Não chegámos a crescer



não chegámos a crescer


havia um muro enorme que nos separava dos homens de barba e fivela de cinto na mão. uma separação quase ideológica, ramificada por ideias que se confundiam com a sociologia dos livros. os homens de barba e fivela de cinto na mão, extremamente rudes, a urgirem em ensaios de agressão. 

(homens que nunca foram crianças.)

o muro tapava o horizonte que procurávamos desde as janelas. não era de betão. não era de tijolo. era outra coisa. imaginação. era um muro que não acreditávamos poder subir. um muro em que as mãos escorregavam só de pensarem subir. por isso não sonhávamos sequer. ficávamos à beira do muro, a escrever com um giz cada vez mais pequeno. pedíamos os nomes às raparigas a branco. e elas respondiam com o pano negro. por vezes cuspiam nos restos de giz na parede. e o cuspo transformava as letras em desenhos de horror.

(as meninas cada vez menos delicadas. cada vez mais humanas.)

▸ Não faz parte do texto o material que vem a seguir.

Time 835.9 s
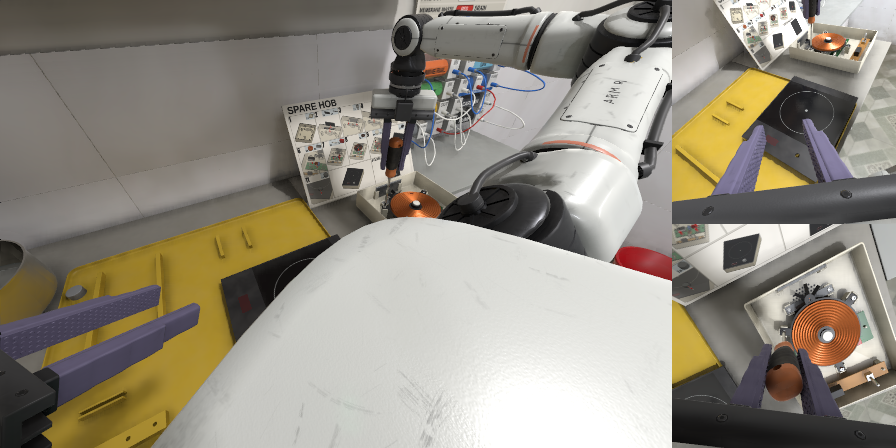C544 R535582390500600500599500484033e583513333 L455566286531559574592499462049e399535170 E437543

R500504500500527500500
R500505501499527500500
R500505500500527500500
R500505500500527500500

éramos rapazes de rua. o nosso reino sem trono porque no abraço dos rapazes há sempre pouca ordem. andávamos sempre desgovernados, na busca de aventuras rápidas. tínhamos pés de anjo, pequenos, estreitos. e o corpos, quase sempre franzinos, que se escapavam nos intervalos da chuva. assobiávamos para chamar quem quisesse vir. e éramos muitos. um bando de mãos dadas, na dúvida inconsciente de saber quem poderia terminar o verão.

não chegámos a crescer.

o primeiro era sempre o último. na ausência de classificação, nunca acontecem os vencedores. cabíamos todos na mesma estrada porque esta se alargava com os braços de quem chegava. uma estrada como um campo no espaço, num alargamento contínuo porque existem sempre mais rapazes que Homens. 

por vezes, quando as brincadeiras eram mais acompanhadas de silêncio, conseguíamos ouvir a fivela dos cintos do outro lado do muro. ouvíamos os gritos de quem era acertado. a dor que se espalhava pelo ar, trazida pelo vento. a dor que a fivela deixava na pele e a certeza de menos uma criança.

nesses dias, ficávamos sentado à beira do muro. com o giz pousado no chão. sem vontade de escrever palavras bonitas para as meninas. importados com a dor do outro lado. tristes por existirem homens de barba. tristes.

não era sempre. mas cada vez era mais constante. o som da fivela. os gritos. a dor. a repetirem-se na ventania. a assustarem o nosso lado do muro. 

um dia, a fivela calou-se. um outro barulho começou a aparecer. era mais violento. como o som de duas pedras em batalha. um som que lembrava copos partidos. e foi a partir desse dia que começámos a imaginar a queda do muro. olhávamos uns para os outros e dissemos:

- o muro vai cair. rapazes, o muro vai cair.

Não chegámos a crescer. Não chegámos a crescer. Não chegámos a crescer. Não chegámos a crescer.

o muro caiu e o mundo morreu. levou os corpos que outrora eram capazes de escapar nos intervalos da chuva. o mundo morreu e o verão nunca mais voltou.